One last thought. Running is magical. In the build up to this race I forgot the reasons why I run. Every run is a good run. I run because I enjoy it. Because it is my escape. I run every day because it helps me with anxiety and depression. For about 40 days before the race I forgot about that.
Only 4 months until Surf City 2022. Come run with me. You can sign up at runsurfcity.com.
One final thought: I love running with friends. It has been my experience that running has brought me the best friends in my life. There is something about sharing mile after mile with others that turns them into life long friends. One of my favorite quotes about running comes from John L. Parker’s book, Once a Runner. “You don’t become a runner by winning a morning workout. The only true way is to marshal the ferocity of your ambition over the course of many days, weeks, months, and (if you could finally come to accept it) years. The trial of miles; miles of trials.” When you share these miles of trials with people, those people become your friends.
Drew is great. I have shared many a run with him, and he does an amazing job of listening to me as I vent about all of life’s problems. I hope I do the same for him. He is a great coach, and an even better friend. I highly encourage you to come to one of our Saturday runs and meet him. Drew, congratulations on your 3:04 and first place age group finish in the marathon! That’s no small accomplishment!

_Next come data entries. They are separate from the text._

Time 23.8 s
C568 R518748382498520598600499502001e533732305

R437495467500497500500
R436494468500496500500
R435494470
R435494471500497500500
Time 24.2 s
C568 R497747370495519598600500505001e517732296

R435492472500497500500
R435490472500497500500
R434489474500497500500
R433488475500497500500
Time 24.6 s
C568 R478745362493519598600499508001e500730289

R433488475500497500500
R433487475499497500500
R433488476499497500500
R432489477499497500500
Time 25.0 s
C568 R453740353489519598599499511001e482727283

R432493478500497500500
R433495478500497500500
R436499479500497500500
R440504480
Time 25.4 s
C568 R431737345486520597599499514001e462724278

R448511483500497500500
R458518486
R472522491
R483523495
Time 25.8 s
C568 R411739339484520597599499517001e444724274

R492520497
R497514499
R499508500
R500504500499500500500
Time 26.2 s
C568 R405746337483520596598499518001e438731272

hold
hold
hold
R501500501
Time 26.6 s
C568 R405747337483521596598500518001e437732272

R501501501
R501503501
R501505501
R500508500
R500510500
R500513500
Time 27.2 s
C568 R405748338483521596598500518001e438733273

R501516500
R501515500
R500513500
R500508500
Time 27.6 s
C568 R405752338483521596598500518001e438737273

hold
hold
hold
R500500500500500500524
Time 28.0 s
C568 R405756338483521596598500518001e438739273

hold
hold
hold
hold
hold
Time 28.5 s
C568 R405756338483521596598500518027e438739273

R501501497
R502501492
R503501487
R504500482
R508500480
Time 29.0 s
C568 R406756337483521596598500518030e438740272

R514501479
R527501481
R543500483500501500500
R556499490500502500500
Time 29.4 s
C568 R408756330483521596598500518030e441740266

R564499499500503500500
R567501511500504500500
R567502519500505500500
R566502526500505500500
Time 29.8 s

Andrew, I don’t know I can say anything else about you. You’re quickly becoming a legend in the running community here in Vegas. Everybody knows you and everybody enjoys your company. You’re list of running accomplishments keeps growing. I’ll also never forget the way you exclaimed with true joy, “I got an email from Red Rock Running Company!” It’s going to live on forever in my mind. Congrats on your 3:10, a truly amazing time for your “Boston marathon training run.”
Carl, I’m sorry I couldn’t be there the whole run for you, but I’m so impressed with your run. Your first marathon and you ran a 3:18. Holy crap. I’ve been doing these for years and I’ve only bested that time once. It speaks a lot to your dedication and mental strength. I’m very impressed by those traits, your glorious hair, and your amazing marathon result. Beyond all that, you’re a great dad. I’m very glad I got to know you these last several months. I’m looking forward to sharing miles with you as we train for Surf City 2022.